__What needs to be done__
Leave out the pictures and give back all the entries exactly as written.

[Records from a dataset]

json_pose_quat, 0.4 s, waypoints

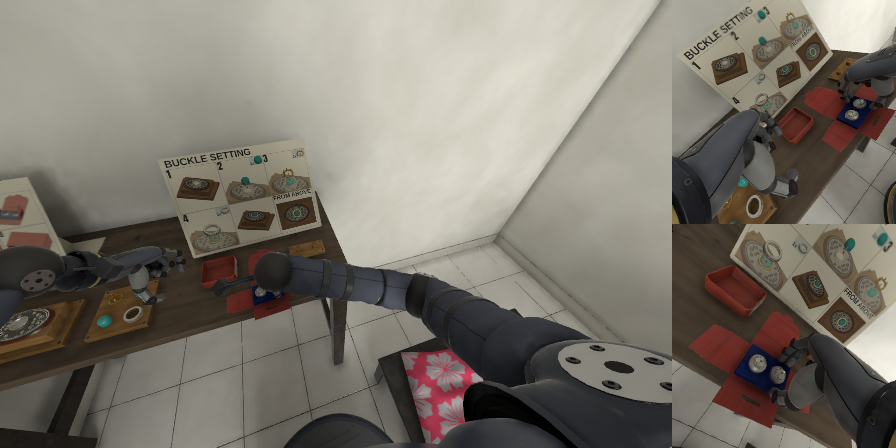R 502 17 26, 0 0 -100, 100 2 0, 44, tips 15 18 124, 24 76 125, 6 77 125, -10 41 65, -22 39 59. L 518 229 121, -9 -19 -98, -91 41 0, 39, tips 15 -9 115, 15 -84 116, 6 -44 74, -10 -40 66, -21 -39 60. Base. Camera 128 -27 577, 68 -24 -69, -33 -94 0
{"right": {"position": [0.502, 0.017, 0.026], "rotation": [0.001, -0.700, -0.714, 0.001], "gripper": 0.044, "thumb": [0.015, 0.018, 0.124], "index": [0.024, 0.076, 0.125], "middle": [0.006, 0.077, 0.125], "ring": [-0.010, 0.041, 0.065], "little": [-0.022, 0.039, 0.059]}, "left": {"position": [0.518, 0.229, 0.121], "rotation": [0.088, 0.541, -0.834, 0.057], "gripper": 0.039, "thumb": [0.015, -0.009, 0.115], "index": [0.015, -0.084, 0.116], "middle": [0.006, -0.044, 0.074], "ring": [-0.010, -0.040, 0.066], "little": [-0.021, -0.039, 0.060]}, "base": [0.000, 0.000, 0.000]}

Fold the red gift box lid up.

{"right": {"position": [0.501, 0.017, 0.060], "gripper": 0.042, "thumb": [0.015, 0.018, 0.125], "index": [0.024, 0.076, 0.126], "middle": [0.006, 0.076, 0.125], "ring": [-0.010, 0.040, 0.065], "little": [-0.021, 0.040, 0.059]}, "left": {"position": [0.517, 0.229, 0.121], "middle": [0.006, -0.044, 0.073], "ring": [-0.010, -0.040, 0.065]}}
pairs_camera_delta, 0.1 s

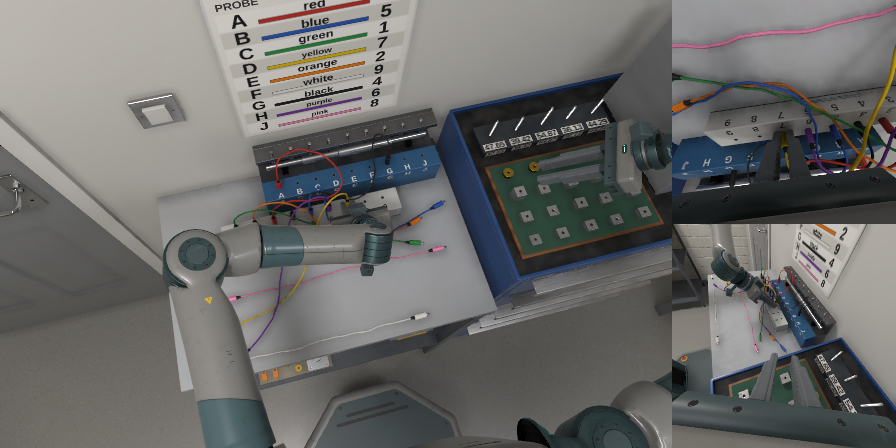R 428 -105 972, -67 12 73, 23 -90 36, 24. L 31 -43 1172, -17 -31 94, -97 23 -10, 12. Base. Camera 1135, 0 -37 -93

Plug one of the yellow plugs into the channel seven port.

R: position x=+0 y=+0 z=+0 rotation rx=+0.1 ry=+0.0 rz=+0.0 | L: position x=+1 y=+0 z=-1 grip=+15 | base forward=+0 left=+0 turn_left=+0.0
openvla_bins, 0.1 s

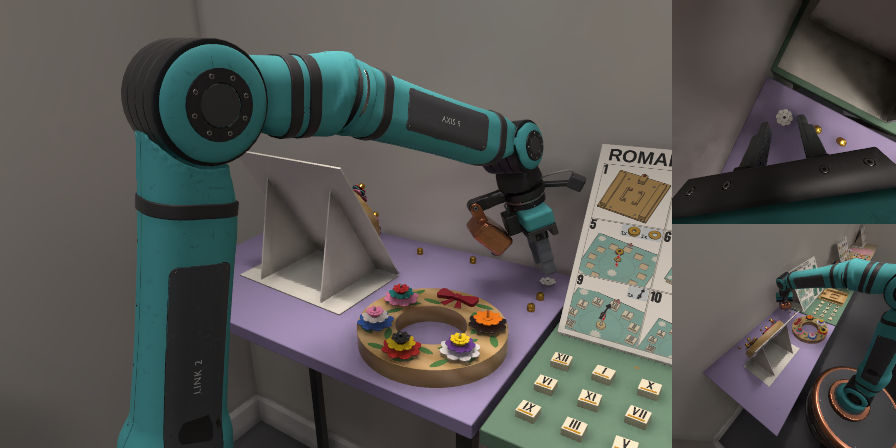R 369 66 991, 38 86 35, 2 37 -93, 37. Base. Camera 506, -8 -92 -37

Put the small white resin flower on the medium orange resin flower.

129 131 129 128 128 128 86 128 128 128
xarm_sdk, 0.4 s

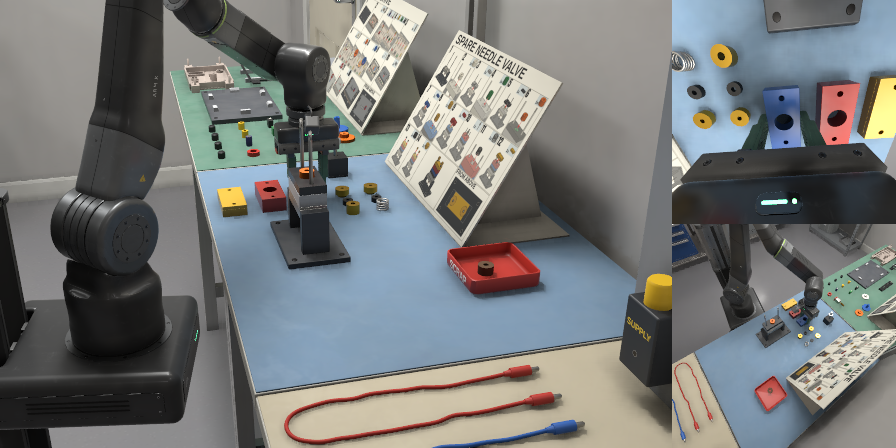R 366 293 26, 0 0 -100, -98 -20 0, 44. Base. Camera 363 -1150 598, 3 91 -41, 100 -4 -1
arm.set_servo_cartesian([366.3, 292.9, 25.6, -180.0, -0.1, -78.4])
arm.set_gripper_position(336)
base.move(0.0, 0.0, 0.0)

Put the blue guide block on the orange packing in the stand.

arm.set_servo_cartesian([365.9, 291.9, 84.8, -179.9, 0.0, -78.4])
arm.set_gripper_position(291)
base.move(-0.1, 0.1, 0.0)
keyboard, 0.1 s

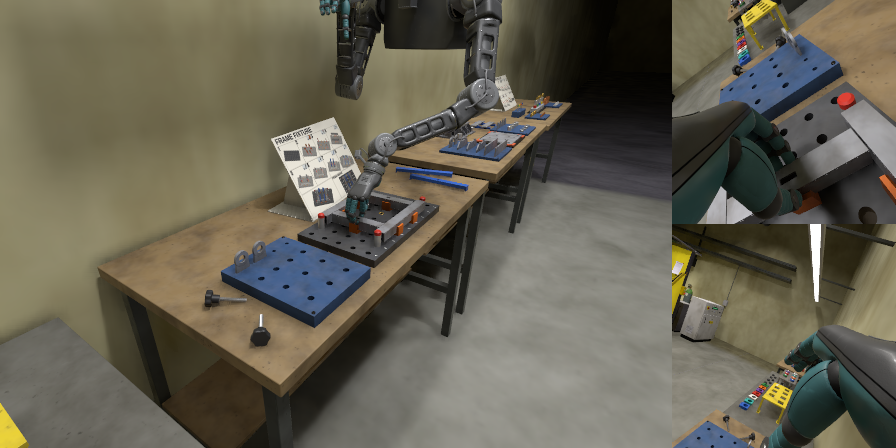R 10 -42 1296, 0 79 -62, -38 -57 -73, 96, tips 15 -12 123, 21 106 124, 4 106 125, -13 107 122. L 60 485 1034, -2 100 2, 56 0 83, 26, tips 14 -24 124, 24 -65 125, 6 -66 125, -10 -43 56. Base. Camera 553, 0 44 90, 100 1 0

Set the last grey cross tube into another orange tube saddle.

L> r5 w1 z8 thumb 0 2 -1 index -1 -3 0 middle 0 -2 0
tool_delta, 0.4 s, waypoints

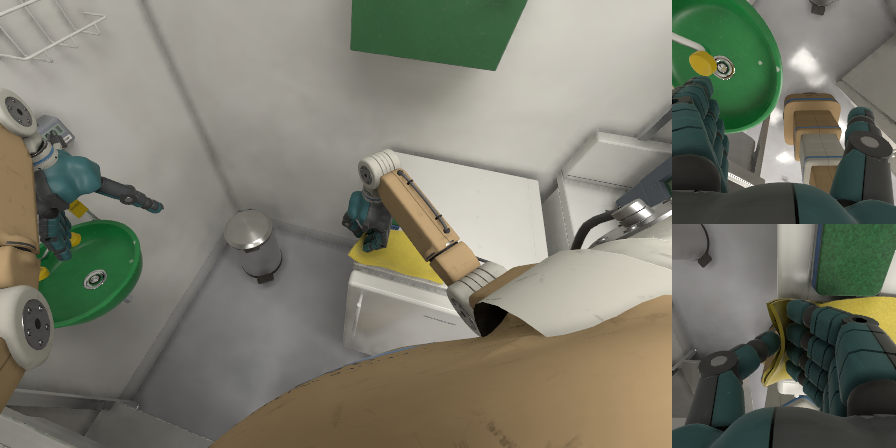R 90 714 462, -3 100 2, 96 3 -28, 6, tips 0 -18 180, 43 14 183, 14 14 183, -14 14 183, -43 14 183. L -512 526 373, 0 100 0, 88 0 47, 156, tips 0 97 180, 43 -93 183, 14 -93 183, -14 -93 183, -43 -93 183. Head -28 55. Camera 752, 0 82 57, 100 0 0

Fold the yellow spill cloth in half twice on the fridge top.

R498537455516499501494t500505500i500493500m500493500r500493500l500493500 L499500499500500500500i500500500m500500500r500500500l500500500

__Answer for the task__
json_pose_quat, 0.4 s, waypoints

R 502 17 26, 0 0 -100, 100 2 0, 44, tips 15 18 124, 24 76 125, 6 77 125, -10 41 65, -22 39 59. L 518 229 121, -9 -19 -98, -91 41 0, 39, tips 15 -9 115, 15 -84 116, 6 -44 74, -10 -40 66, -21 -39 60. Base. Camera 128 -27 577, 68 -24 -69, -33 -94 0
{"right": {"position": [0.502, 0.017, 0.026], "rotation": [0.001, -0.700, -0.714, 0.001], "gripper": 0.044, "thumb": [0.015, 0.018, 0.124], "index": [0.024, 0.076, 0.125], "middle": [0.006, 0.077, 0.125], "ring": [-0.010, 0.041, 0.065], "little": [-0.022, 0.039, 0.059]}, "left": {"position": [0.518, 0.229, 0.121], "rotation": [0.088, 0.541, -0.834, 0.057], "gripper": 0.039, "thumb": [0.015, -0.009, 0.115], "index": [0.015, -0.084, 0.116], "middle": [0.006, -0.044, 0.074], "ring": [-0.010, -0.040, 0.066], "little": [-0.021, -0.039, 0.060]}, "base": [0.000, 0.000, 0.000]}

Fold the red gift box lid up.

{"right": {"position": [0.501, 0.017, 0.060], "gripper": 0.042, "thumb": [0.015, 0.018, 0.125], "index": [0.024, 0.076, 0.126], "middle": [0.006, 0.076, 0.125], "ring": [-0.010, 0.040, 0.065], "little": [-0.021, 0.040, 0.059]}, "left": {"position": [0.517, 0.229, 0.121], "middle": [0.006, -0.044, 0.073], "ring": [-0.010, -0.040, 0.065]}}
pairs_camera_delta, 0.1 s

R 428 -105 972, -67 12 73, 23 -90 36, 24. L 31 -43 1172, -17 -31 94, -97 23 -10, 12. Base. Camera 1135, 0 -37 -93

Plug one of the yellow plugs into the channel seven port.

R: position x=+0 y=+0 z=+0 rotation rx=+0.1 ry=+0.0 rz=+0.0 | L: position x=+1 y=+0 z=-1 grip=+15 | base forward=+0 left=+0 turn_left=+0.0
openvla_bins, 0.1 s

R 369 66 991, 38 86 35, 2 37 -93, 37. Base. Camera 506, -8 -92 -37

Put the small white resin flower on the medium orange resin flower.

129 131 129 128 128 128 86 128 128 128
xarm_sdk, 0.4 s

R 366 293 26, 0 0 -100, -98 -20 0, 44. Base. Camera 363 -1150 598, 3 91 -41, 100 -4 -1
arm.set_servo_cartesian([366.3, 292.9, 25.6, -180.0, -0.1, -78.4])
arm.set_gripper_position(336)
base.move(0.0, 0.0, 0.0)

Put the blue guide block on the orange packing in the stand.

arm.set_servo_cartesian([365.9, 291.9, 84.8, -179.9, 0.0, -78.4])
arm.set_gripper_position(291)
base.move(-0.1, 0.1, 0.0)
keyboard, 0.1 s

R 10 -42 1296, 0 79 -62, -38 -57 -73, 96, tips 15 -12 123, 21 106 124, 4 106 125, -13 107 122. L 60 485 1034, -2 100 2, 56 0 83, 26, tips 14 -24 124, 24 -65 125, 6 -66 125, -10 -43 56. Base. Camera 553, 0 44 90, 100 1 0

Set the last grey cross tube into another orange tube saddle.

L> r5 w1 z8 thumb 0 2 -1 index -1 -3 0 middle 0 -2 0
tool_delta, 0.4 s, waypoints

R 90 714 462, -3 100 2, 96 3 -28, 6, tips 0 -18 180, 43 14 183, 14 14 183, -14 14 183, -43 14 183. L -512 526 373, 0 100 0, 88 0 47, 156, tips 0 97 180, 43 -93 183, 14 -93 183, -14 -93 183, -43 -93 183. Head -28 55. Camera 752, 0 82 57, 100 0 0

Fold the yellow spill cloth in half twice on the fridge top.

R498537455516499501494t500505500i500493500m500493500r500493500l500493500 L499500499500500500500i500500500m500500500r500500500l500500500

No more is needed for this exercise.